At least, this is what we thought. I guess we were wrong.

On April 4, 2021, the anonymous whitehat hacker Monsieur Personne managed to mint a “second-edition” of Beeple’s $69.3 million record-breaking Everydays: The First 5,000 Days artwork. The thing is, he didn’t just right-click-save the JPEG and mint it under his name. Instead, he minted the second edition under Beeple’s wallet, then transferred it into his own.

How is this even possible? How can someone mint an NFT under someone else’s address?

This counterfeiting phenomenon—called sleepminting—could lead to massive repercussions for NFTs.

What is Sleepminting?

Sleepminting is the process of minting (or registering) NFTs to the crypto wallets of other artists, then transferring ownership back to yourself without the artist having a clue of what’s going on. 

It’s a form of fraud where a hacker deploys a custom-built contract without a crucial component of the standard ERC721 contract: a security check. Therefore, the hacker can move the token freely between wallets without signing off on the transaction. Hence the “sleep” in sleepminting.

How does Sleepminting work?

Although you get the general idea of sleepminting, it’s much more complex than you may think. Even Kevin McCoy, the godfather of NFTs, took a crack at unlocking the knowledge behind the contract. And guess what he found? Nothing.

That’s right: The source code that built the contract is so complex to decompile and ultimately understand, that the function responsible for the sleepminting hack can’t be located.

But one thing we can decipher is how the concept of sleepminting works. Most often than not, this is how a standard ERC721 contract is written:

Standard ERC721 contract minting process
Smart contract → ERC721 token is sent to the minter’s ETH address → Minter receives the ERC721 token → ERC721 token is then minted

From here, the minter can send the ERC721 token to another wallet, or they can sell it on the marketplace. These transactions can only go through if there is a valid signature between both parties.

Now, Monsieur Personne’s malicious ERC721 contract doesn’t require the aforementioned security check. No parties have to sign off on any transaction taking place on the blockchain. 

This is how it works:

Malicious ERC721 contract using the sleepminting process
Smart contract → ERC721 token is sent to the artist’s ETH address, or any other wallet for that matter → Artists receives the ERC721 token, ERC721 token is then minted under artist → Hacker puts ERC721 token up for sale → Oblivious buyer purchases ERC721 token → Profits go to hacker

The hacker can transfer the NFT to any other account or offer it for sale on a secondary market. Since the hacker probably intends to scam someone, they’ll generally put it up for sale on popular NFT platforms like OpenSea or LooksRare.

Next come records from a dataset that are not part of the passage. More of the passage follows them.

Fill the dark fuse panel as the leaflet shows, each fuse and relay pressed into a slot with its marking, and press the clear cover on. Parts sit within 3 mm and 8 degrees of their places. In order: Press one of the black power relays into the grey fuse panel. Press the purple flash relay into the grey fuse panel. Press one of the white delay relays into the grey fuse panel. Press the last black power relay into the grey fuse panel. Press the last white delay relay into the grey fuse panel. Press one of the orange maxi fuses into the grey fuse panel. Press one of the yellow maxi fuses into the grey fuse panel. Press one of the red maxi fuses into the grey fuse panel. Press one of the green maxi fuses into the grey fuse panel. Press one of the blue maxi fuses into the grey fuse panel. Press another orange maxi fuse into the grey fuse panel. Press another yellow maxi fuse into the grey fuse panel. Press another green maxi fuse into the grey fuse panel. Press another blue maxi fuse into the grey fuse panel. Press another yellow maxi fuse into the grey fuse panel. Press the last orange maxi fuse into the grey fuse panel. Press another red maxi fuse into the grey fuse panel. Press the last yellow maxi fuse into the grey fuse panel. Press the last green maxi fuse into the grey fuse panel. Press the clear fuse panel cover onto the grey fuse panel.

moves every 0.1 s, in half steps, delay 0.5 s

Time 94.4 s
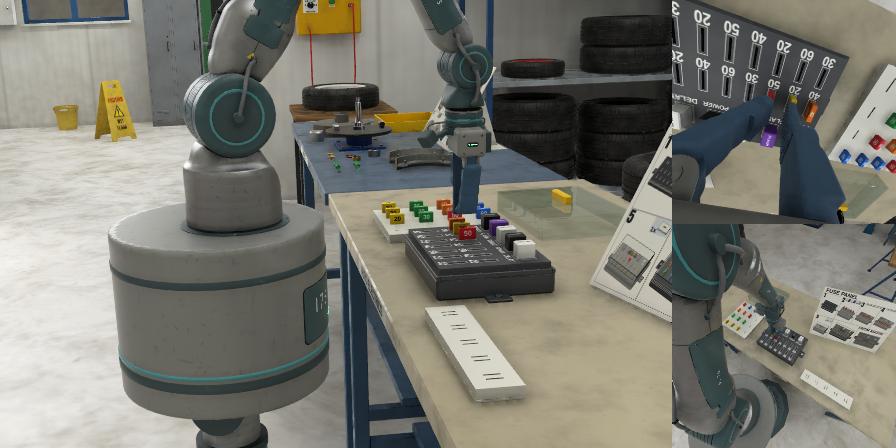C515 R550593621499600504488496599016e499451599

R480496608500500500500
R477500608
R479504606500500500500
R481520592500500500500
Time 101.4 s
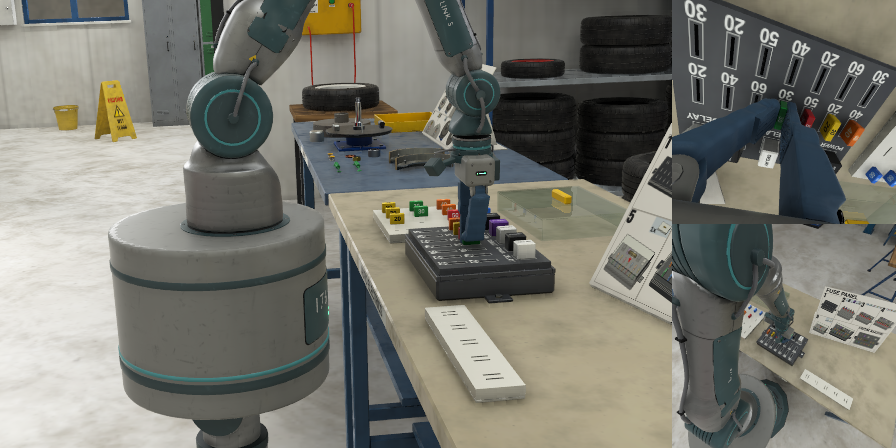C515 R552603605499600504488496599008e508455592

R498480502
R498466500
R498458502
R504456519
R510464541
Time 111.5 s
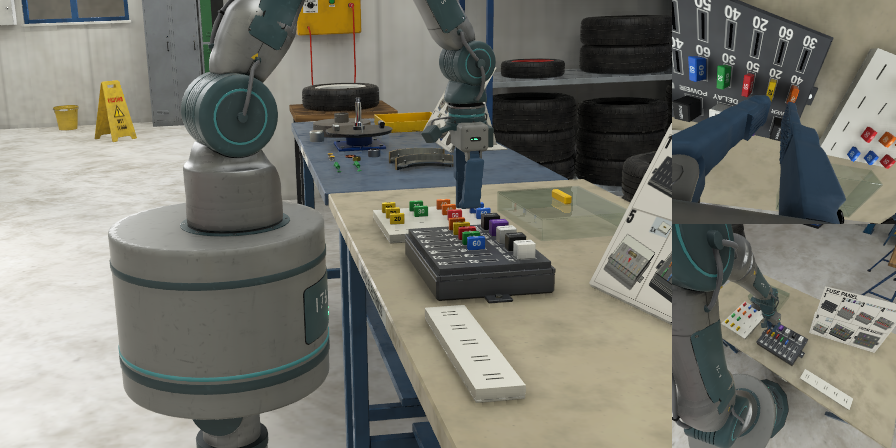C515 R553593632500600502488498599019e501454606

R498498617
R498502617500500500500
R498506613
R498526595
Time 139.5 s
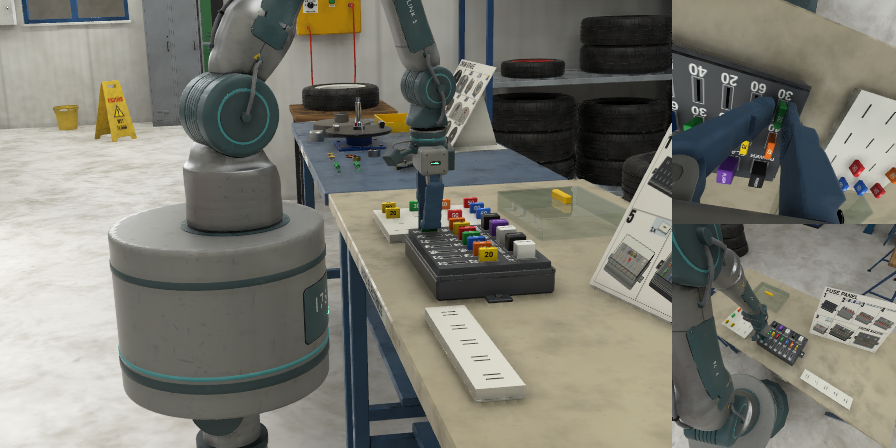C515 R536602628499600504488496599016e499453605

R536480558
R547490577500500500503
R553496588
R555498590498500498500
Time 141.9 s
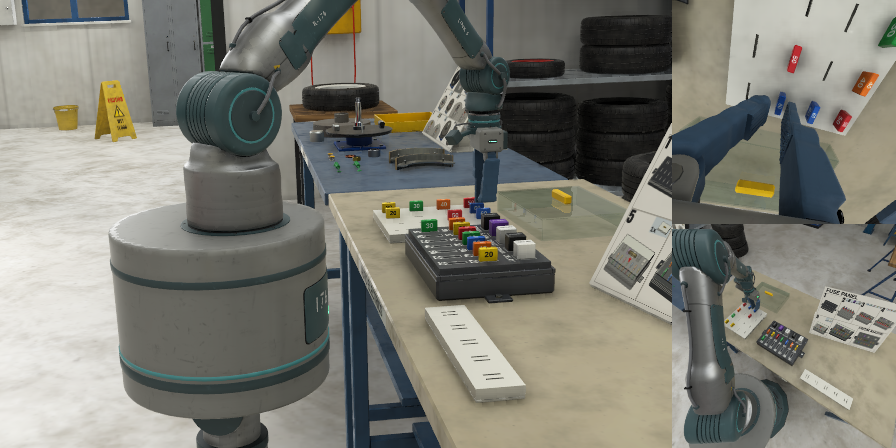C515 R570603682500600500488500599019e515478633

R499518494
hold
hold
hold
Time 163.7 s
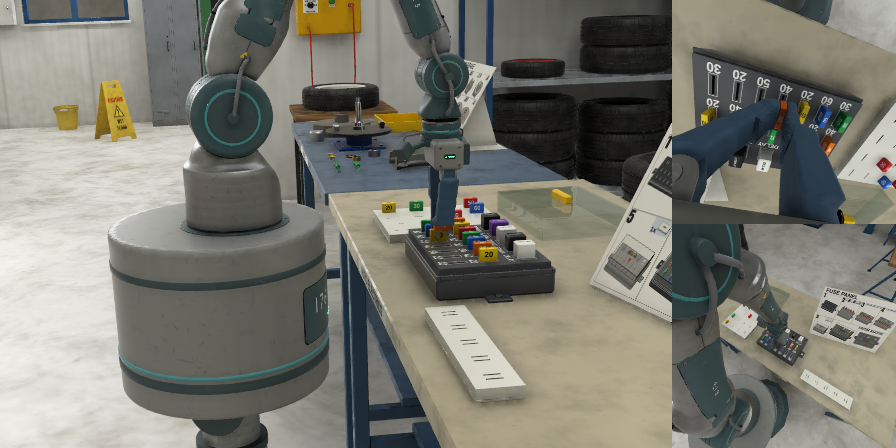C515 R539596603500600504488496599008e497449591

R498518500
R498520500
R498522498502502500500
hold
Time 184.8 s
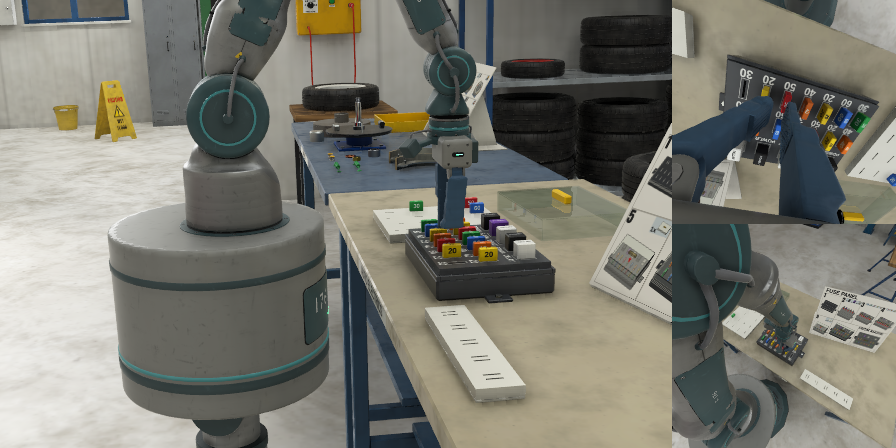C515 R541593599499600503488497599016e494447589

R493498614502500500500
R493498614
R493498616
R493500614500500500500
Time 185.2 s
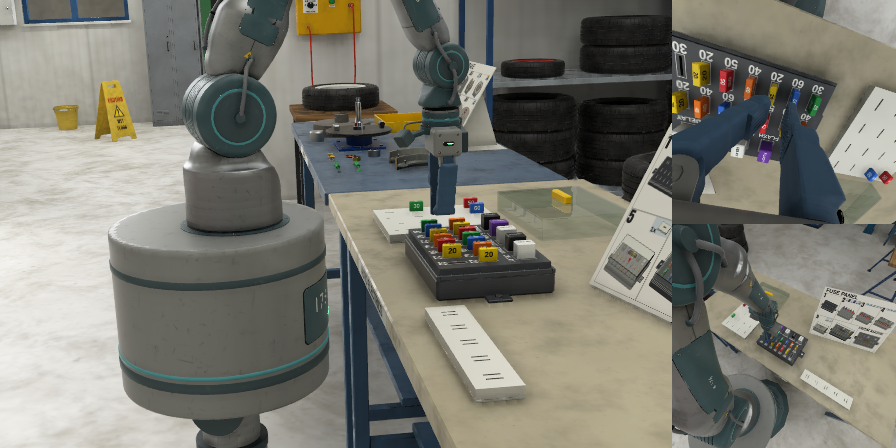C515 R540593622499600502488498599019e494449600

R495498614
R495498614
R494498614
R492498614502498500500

The hacker can accomplish this because they created a contract to which they have full power to transfer the ERC721 token to any other account after the mint process is finished.

Since the hacker registered or minted the NFT under the artist’s address, it’ll appear like the creator is actually the artist when in reality, they’re not. It’s just a scumbag who’s trying to steal your money.

Beeple's Everydays: The First 5,000 Days artwork
Beeple’s Everydays: The First 5,000 Days artwork

The ETH will be processed into the hacker’s wallet once the fake ERC721 token is sold to a poor soul. Let’s hope this doesn’t happen to you.

The dangers of Sleepminting

Sleepminting may ruin the credibility of NFTs. Without unchangeable provenance, NFTs serve no purpose. The underlying layer of security in the contract can be tampered with, and thus, we’re losing trust in smart contracts. 

The problem is that a vulnerability of this magnitude in ERC721 contracts could initiate growing attempts to forge the NFTs of big players. So yes, we could (and will) see hackers implement malicious smart contracts to ruin your NFT dreams.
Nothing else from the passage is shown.